UNITED STATES
SECURITIES AND EXCHANGE COMMISSION
WASHINGTON, D.C. 20549
FORM 8-K
CURRENT REPORT
PURSUANT TO SECTION 13 OR 15(d) OF THE
SECURITIES EXCHANGE ACT OF 1934
Date of Report (Date of earliest event reported): November 5, 2007
VERINT SYSTEMS INC.
(Exact Name of Registrant as Specified in its Charter)
Delaware | 0-049790 | 11-3200514 | ||
(State or Other Jurisdiction of Incorporation) |
(Commission File Number) | (IRS Employer Identification No.) |
330 South Service Road, Melville, New York | 11747 | |
(Address of Principal Executive Offices) | (Zip Code) |
Registrants telephone number, including area code: (631) 962-9600
None
(Former Name or Former Address, if Changed Since Last Report)
Check the appropriate box if the Form 8-K filing is intended to simultaneously satisfy the filing obligation of the registrant under any of the following provisions (see General Instruction A.2.):
¨ | Written communications pursuant to Rule 425 under the Securities Act (17 CFR 230.425) |
¨ | Soliciting material pursuant to Rule 14a-12 under the Exchange Act (17 CFR 240.14a12) |
¨ | Pre-commencement communications pursuant to Rule 14d-2(b) under the Exchange Act (17 CFR 240.14d2(b)) |
¨ | Pre-commencement communications pursuant to Rule 13e-4(c) under the Exchange Act (17 CFR 240.13e-4(c)) |
Item 8.01 | Other Events |
On November 5, 2007, Verint Systems Inc. issued a press release announcing an update to its expected timing regarding completing its audit and becoming current with its SEC filings. Previously, Verint had indicated that it was working towards being current by January 31, 2008. While Verint continues to commit all available resources towards achieving that goal, the company announced that it believes that it is likely to be delayed from that timetable as a result of its examination of accounting treatment for revenue recognition under complex contractual arrangements under AICPA Statement of Position (SOP) 97-2, Software Revenue Recognition (SOP 97-2). In connection with this examination, Verint has begun performing a comprehensive review of its license and sale agreements, as well as re-performing technical calculations associated with the establishment of vendor specific objective evidence (VSOE). VSOE calculations involve making determinations regarding the fair value of the companys maintenance, professional and implementation services, as well as the application of the relative fair value method to allocate revenue to each element of the companys bundled hardware and software arrangements. If the company for accounting purposes is unable to determine the fair value of an undelivered element within a multiple element arrangement, as defined by VSOE, revenue for the entire arrangement is deferred until all elements have been delivered.

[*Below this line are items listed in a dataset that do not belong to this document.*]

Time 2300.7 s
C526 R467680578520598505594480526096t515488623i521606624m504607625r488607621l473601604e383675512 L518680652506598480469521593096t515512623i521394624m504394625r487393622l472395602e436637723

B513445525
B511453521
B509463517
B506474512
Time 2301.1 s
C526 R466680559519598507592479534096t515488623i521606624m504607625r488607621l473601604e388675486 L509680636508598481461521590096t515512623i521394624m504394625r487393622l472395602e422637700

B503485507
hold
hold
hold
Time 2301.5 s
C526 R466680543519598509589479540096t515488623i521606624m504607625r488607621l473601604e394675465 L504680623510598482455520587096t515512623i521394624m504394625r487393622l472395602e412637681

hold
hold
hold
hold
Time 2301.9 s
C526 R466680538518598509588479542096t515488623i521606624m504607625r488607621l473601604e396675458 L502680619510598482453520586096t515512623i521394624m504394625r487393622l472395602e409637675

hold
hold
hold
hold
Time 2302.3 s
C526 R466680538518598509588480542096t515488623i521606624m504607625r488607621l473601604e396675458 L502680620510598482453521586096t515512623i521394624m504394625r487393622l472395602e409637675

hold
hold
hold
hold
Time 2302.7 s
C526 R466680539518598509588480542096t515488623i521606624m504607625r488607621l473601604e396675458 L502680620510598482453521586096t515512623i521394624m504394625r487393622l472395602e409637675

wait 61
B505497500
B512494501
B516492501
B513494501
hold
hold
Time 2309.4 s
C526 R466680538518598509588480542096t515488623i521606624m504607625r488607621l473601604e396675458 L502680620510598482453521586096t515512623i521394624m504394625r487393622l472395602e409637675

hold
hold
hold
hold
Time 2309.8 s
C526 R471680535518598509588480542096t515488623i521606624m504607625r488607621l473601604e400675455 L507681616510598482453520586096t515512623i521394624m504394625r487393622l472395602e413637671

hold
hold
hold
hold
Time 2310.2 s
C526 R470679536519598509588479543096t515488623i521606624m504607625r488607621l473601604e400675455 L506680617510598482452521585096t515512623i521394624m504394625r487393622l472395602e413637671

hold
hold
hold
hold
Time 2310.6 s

Verint also announced that although it has previously cautioned that all of the financial information contained in its press releases, conference calls and Form 8-Ks since April 17, 2006 has been preliminary, not complete, and expected to change, Verint has concluded that its financial disclosure and guidance disclosure contained in its press releases, conference calls and filings on Form 8-Ks since April 17, 2006 should no longer be relied upon.
A copy of the press release is filed as an exhibit hereto and is incorporated herein by reference
Item 9.01. | Financial Statements and Exhibits. |
(d) | Exhibits. |
The following exhibit is furnished herewith:
Exhibit |
Description | |
99.1 |
Press Release of Verint Systems Inc. dated November 5, 2007. |
SIGNATURES
Pursuant to the requirements of the Securities Exchange Act of 1934, the registrant has duly caused this report to be signed on its behalf by the undersigned hereunto duly authorized.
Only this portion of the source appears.